Boston was a hotbed of the abolitionist movement. In the 19th century, many African-American abolitionists lived in the West End and on the north slope of Beacon Hill, including John P. Coburn, Lewis Hayden, David Walker, and Eliza Ann Gardner (see Notable African Americans from Boston). Boston was home to several abolitionist organizations such as the Massachusetts Anti-Slavery Society, whose lecturers included Frederick Douglass and William Wells Brown, and the Boston Female Anti-Slavery Society, whose members included the noted author Susan Paul. Abolitionists held meetings in the African Meeting House on Beacon Hill. The Twelfth Baptist Church, led by abolitionist Rev. Leonard Grimes, was also known as "The Fugitive Slave Church."

Several slave rescue riots took place in Boston. In 1836, Eliza Small and Polly Ann Bates, two escaped slaves from Baltimore, were arrested in Boston and brought before Chief Justice Lemuel Shaw. The judge ordered them freed because of a problem with the arrest warrant. When the agent for the slaveholder requested a new warrant, a group of spectators rioted in the courtroom and rescued Small and Bates. Controversy over the fate of George Latimer led to the passage of the 1843 Liberty Act, which prohibited the arrest of fugitive slaves in Massachusetts. Abolitionists rose to the defense of Ellen and William Craft in 1850, Shadrach Minkins in 1851, and Anthony Burns in 1854. An attempt to rescue Thomas Sims in 1852 was unsuccessful.

Several white Bostonians, such as William Lloyd Garrison (founder of the Liberator and a member of the Boston Vigilance Committee), were active in the abolitionist movement. Charles Sumner, the Massachusetts senator who in 1856 was nearly beaten to death on the Senate floor by a Southerner for condemning slavery, was from Boston.

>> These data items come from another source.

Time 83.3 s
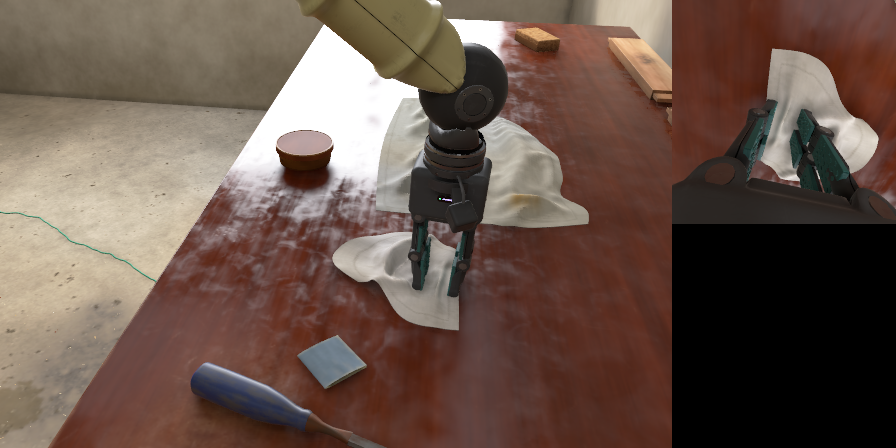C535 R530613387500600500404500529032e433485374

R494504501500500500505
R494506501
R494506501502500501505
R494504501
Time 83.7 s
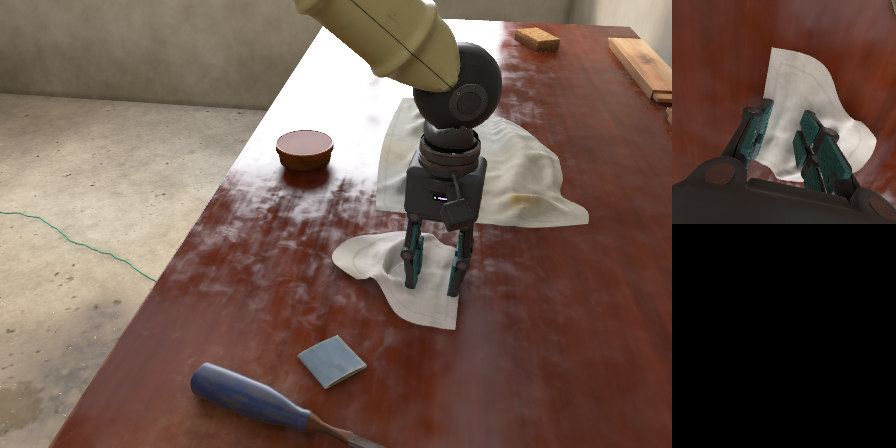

The 54th Massachusetts Infantry Regiment was one of the first official African-American units in the United States during the Civil War. Frederick Douglass and other abolitionists recruited soldiers for the 54th regiment at the African Meeting House. One member of the regiment was Sergeant William H. Carney, who won the Medal of Honor for his gallantry during the Battle of Fort Wagner. Carney's face is shown on the monument to Robert Gould Shaw and the 54th on the Boston Common. The regiment trained at Camp Meigs in Readville.

Boston's Black Heritage Trail stops at the African Meeting House and other sites on Beacon Hill pertinent to black history before the Civil War. The Boston Women's Heritage Trail also celebrates women from this period such as Rebecca Lee Crumpler, the first African-American woman physician, the poet Phyllis Wheatley, and abolitionist Harriet Tubman, who was a frequent visitor to Boston. Harriet Tubman Park, at Columbus Avenue and Pembroke Street, features a memorial sculpture by Fern Cunningham.

===Late 19th century===

After the Civil War, the West End continued to be an important center of African-American culture. It was one of the few locations in the United States at the time where African Americans had a political voice. At least one black resident from the West End sat on Boston's community council during every year between 1876 and 1895.

The Boston Police Department appointed Horatio J. Homer, its first African-American officer, in 1878. Sgt. Homer spent 40 years on the police force. A plaque in his honor hangs at the Area B-2 police precinct in Roxbury.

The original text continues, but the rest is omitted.